İnsanoğlu; akıl sahibi, dünyaya halife ve ihmal değil imtihan için dünyaya gönderilen mahlûkatların en şereflisi en değerlisi ve en kıymetlisidir.
Biz insanlara akıl bahşeden Allah; elbette bizden kaynaklanan her ne olursa olsun hesabı sorulacaktır. Bu ister görme, duyma, dokunma, tatma, koklama, düşünme, hayal etme vs. uzayıp giden her bir şeyden sorulacağımızı unutmamalıyız.
Dolayısıyla; konuşmalarımızda dilimize, duymada kulaklarımıza, bakmada gözlerimize, dokunmada ellerimize, düşünmede ve görmede aklımıza, hayal etmede hislerimize sahip çıkmalıyız.
Bu gün sosyal medyada Allah’ın bizlere emaneti olan annelerimizin, eşlerimizin, buluğ çağına ermiş bacılarımızın, kızlarımızın, kız kardeşlerimizin boy boy uygunsuz resimlerini bilerek yâda bilmeyerek namahrem olan her tür insanın bakmasına, bakmasının da ötesine beğenmesine ve paylaşmasına ön ayak olmaktayız.

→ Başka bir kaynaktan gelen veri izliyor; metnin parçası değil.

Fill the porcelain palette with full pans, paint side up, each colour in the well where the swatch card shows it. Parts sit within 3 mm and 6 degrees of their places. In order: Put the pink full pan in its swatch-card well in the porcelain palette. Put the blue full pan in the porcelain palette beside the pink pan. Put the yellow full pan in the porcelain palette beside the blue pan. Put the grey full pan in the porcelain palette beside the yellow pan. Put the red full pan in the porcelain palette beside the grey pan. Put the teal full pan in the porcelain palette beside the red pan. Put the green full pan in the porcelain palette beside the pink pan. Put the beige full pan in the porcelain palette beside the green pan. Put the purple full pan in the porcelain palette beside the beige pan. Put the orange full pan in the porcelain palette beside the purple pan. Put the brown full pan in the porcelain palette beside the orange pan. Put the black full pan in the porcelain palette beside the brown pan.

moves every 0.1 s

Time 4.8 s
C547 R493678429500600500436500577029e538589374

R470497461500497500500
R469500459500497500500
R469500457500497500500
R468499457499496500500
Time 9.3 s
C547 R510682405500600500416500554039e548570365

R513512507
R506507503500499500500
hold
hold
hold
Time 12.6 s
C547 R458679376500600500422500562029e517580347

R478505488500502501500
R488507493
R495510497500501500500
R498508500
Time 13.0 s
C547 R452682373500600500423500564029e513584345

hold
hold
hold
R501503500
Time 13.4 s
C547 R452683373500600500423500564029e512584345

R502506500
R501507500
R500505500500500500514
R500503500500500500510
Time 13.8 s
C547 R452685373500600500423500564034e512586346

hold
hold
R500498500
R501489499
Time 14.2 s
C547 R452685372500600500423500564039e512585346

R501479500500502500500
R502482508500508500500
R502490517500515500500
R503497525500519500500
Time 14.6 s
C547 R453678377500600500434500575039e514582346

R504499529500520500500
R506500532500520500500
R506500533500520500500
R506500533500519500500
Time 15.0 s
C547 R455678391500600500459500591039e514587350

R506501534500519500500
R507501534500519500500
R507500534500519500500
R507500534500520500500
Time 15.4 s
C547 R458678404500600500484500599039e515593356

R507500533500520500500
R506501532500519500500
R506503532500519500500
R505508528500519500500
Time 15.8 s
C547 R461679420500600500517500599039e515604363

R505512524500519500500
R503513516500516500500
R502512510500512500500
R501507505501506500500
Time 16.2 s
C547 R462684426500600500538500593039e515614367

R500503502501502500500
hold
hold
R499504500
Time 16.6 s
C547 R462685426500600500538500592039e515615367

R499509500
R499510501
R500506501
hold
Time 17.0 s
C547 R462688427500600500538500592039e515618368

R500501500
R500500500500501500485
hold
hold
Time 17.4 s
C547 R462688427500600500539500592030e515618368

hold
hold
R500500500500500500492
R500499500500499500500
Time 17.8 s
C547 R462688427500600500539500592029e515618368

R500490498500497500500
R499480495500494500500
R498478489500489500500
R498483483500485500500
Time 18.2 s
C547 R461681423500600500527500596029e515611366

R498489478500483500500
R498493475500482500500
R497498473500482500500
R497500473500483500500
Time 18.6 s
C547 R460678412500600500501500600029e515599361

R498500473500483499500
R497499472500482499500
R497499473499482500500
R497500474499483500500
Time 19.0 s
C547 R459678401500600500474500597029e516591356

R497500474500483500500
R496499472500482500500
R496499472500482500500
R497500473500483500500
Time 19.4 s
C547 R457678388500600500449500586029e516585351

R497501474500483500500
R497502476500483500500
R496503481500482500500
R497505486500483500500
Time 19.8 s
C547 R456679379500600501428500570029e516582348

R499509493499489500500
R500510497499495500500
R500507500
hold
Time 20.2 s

Görsellerde özümüze mi küfretmiş, geçmişimizle mi alay etmiş, dinimizle mi dalga geçmiş, kültürümüzü mü küçük düşürmüş, bizi (emanetimizi) mi soyup peşkeş çekmiş? Hiç ehemmiyeti yok. BEĞEN gitsin. PAYLAŞ gitsin.
Bakıyoruz olmazsa olmazımız olan Namazı alaya alanlara, bu milletin güzel ahlakını ahlaksızlaştırmaya, birliğini, beraberliğini, kardeşliğine darbe hevesinde olanların paylaşımlarının altına beğen yada eleştirel yorum yapılmakta kalmayıp başkasının da kötü yorum yapması için beğenmeye, paylaşmaya zorlamaktayız.
Kardeşlerim! Bunların istekleri nokta dahi olsa yazısal veya görsel paylaşımlarına cevap vermektir. Onların reytinglerde yüzmelerine sebebiyet verdiklerini ve onların ne çok takip edildiklerine cesaret verip daha da ileri gitmelerine yol açar. Oysa görmemezlikten gelmek, sayfalarını tıklamamak onların kendi kendilerine yok olmalarına vesile olur. Çünkü EHEMMİYETSİZ ŞEYLERE EHEMMİYET VERDİKÇE ŞİŞER, EHEMMİYET VERİLMEZSE SÖNER.
Güzelliklerin beğenilmesi, paylaşılması daha fazla kitlelere ulaşmasına çalışmak hayırdır, şer değildir. Mesela bir ayet, bir hadis, nasihat veya ibretlik bir hikâye, mazimizi bizlere hatırlatan, geçmişimizin çektiği eziyetleri, yaşam koşulları, helal haram noktasında ki hassasiyetleri, yokluk içinde ki hamaratlı çalışmaları…
Kültürümüzün güzel yönlerini, doğamızın muhteşem düşündüren, tevekkül ettiren ve şükrettiren manzaralarını beğenmek paylaşmak kardır zarar değildir.
Fakat kızımızı, hanımımızı, genç yaşta ki annelerimizi, bacılarımızı sanal âlemde yabancıya, namahreme beğendirmek, paylaştırmak hayır değil şerdir. Kar değil zarardır. Yani akıl karı değildir.
Bizler dünyevi ve dünyada kalan, kalacak kıymetli eşyalarımızı, ziynetlerimizi, altınlarımızı köşe bucak saklarken, duvarlar ardında, çelik kasalar içinde muhafaza ederken… Canciğerimiz, cananımız, canımızdan birer parça olan, kulun değil Allah’ın bizlere emaneti olan eşimizin, yavrularımızın, mümin kardeşlerimizin, bacılarımızın görsellerini, uygunsuz hal hareket ve davranışlarını düşünmeden gelir, giderini hesaplamadan, akıl ve nefsanî terazimizde tartmadan BEĞEN GİTSİN, PAYLAŞ GİTSİN hevesimizin kurbanı olmaktayız. AMA! OLMAMALIYIZ…
Hayatında evine misafir kabul etmeyen, ağırlamayanların, sanal âlemde elbisesinin boğaz kısmını indirenler, kollarını sıvayıp kekler, börekler, tatlılar beğendirenler paylaşanlar misali…
Ya Rabbi! Biz kullarına rızan dâhilinde nefes alıp vermeyi, tüm davranışlarımızda bilinçli ve şuurlu hareket etmeyi, bizlere daima şükretmeyi nasip et.